Learning Disorder


If today’s students are to thrive in the modern, technology-based global economy, public schools will have to provide individual learning in a way that is nearly impossible under the current 19th-century educational system.

By tapping the power of the internet, however, educational officials can transform today’s factory-style school model into a more affordable, mastery-based system centered on students. As pointed out by Clayton Christensen, Michael Horn and Curtis Johnson in Education Week (June 2008): “There is far more standardization than customization in schools. Schools teach using a monolithic batch system. When a class is ready to move on to a new concept, all students move on, regardless of how many have mastered the previous concept. ...Both the bored and the bewildered see their motivation for achievement shredded by the system.”

One solution is online learning. In 2010, more than 12,000 K–12 students in Washington took full-time online courses. Yet this number represents less than 2 percent of the state’s 980,000 public school students. Clearly, online learning has the potential to reach more, especially those who do not thrive in a traditional classroom setting.

The state Legislature has authorized all 295 school districts to create their own online programs. The problem is that while school officials are required to write online learning policies, they do not have to offer students access to actual courses or give students school credit for taking them. This attitude stands in sharp contrast to charter public schools in other states that use cutting-edge technology to reach students. For example, low-income students at Rocketship Mateo Sheedy Elementary School in San Jose, Calif., spend 90 minutes a day online, where they learn basic skills with adaptive technology such as innovative DreamBox software. Rocketship students receive one-quarter of their instruction this way, allowing teachers to give extra help to struggling students. This approach frees up $500,000 in staffing costs devoted to teacher salaries and training. And it works. Rocketship schools rank among the 15 top-performing high-poverty schools in California.

Other examples of teachers using technology in new ways to achieve great results for students are New York City’s School of One, Denver’s School of Science and Technology, and San Diego’s High Tech High. The latter two are charter school endeavors, but charter schools are banned in Washington, making it harder for similar creative teaching methods to take root here. Part of the reason is that labor unions such as the Washington Education Association strongly oppose charter public schools because most charter school teachers aren’t forced to pay union dues as a condition of employment. Unions also have argued against giving students access to online programs because these programs threaten the status quo.

Still, Washington law does allow school districts to contract with private education companies to provide online services. This means students can benefit from the capital investment and instructional expertise these companies provide. Some companies offer the top-rated K12 Inc. curriculum, a nationally recognized learning program that uses research in cognitive science to develop student mastery in math, science, reading and other core subjects.

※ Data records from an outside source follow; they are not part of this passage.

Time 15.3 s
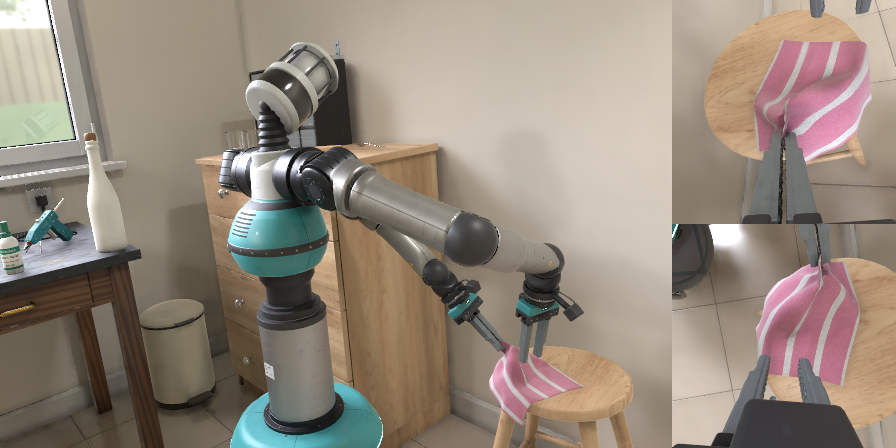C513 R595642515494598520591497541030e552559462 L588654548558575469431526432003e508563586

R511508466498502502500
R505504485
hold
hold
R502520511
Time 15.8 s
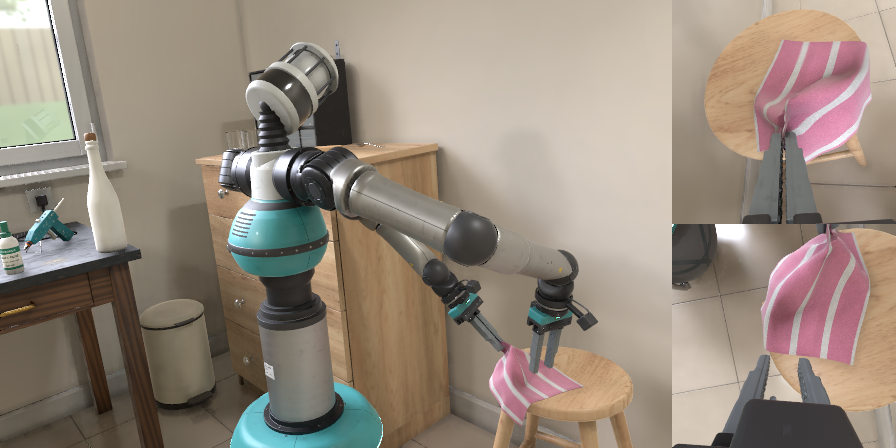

Online programs increase parents’ involvement in their children’s education by redirecting part of the funding designated for a student in a traditional public school to the online program of the parents’ choice. This way, the funding can be clearly tracked and is directly linked to student achievement. Budget data show that full-time online programs educate students for thousands of dollars less than the yearly average of $10,200 per student taxpayers give to traditional schools.

Washington has the potential to extend online learning opportunities dramatically. The Digital Learning Department in the Office of the Superintendent of Public Instruction offers a catalog of more than 600 online courses from private education companies that cost $155 to $350 per course. (Typical classroom instruction costs $800 to $1,000 per course.) At a time when students carry more computing power in their pockets than the Apollo spacecraft carried to the moon, Washington school officials should be open to new ways of educating. Wider adoption of the online programs offered by the state would let students learn in a tech-friendly system that fits the 21st century, instead of one that dates from the steam age.

Liv Finne is director of the Center for Education at the Washington Policy Center.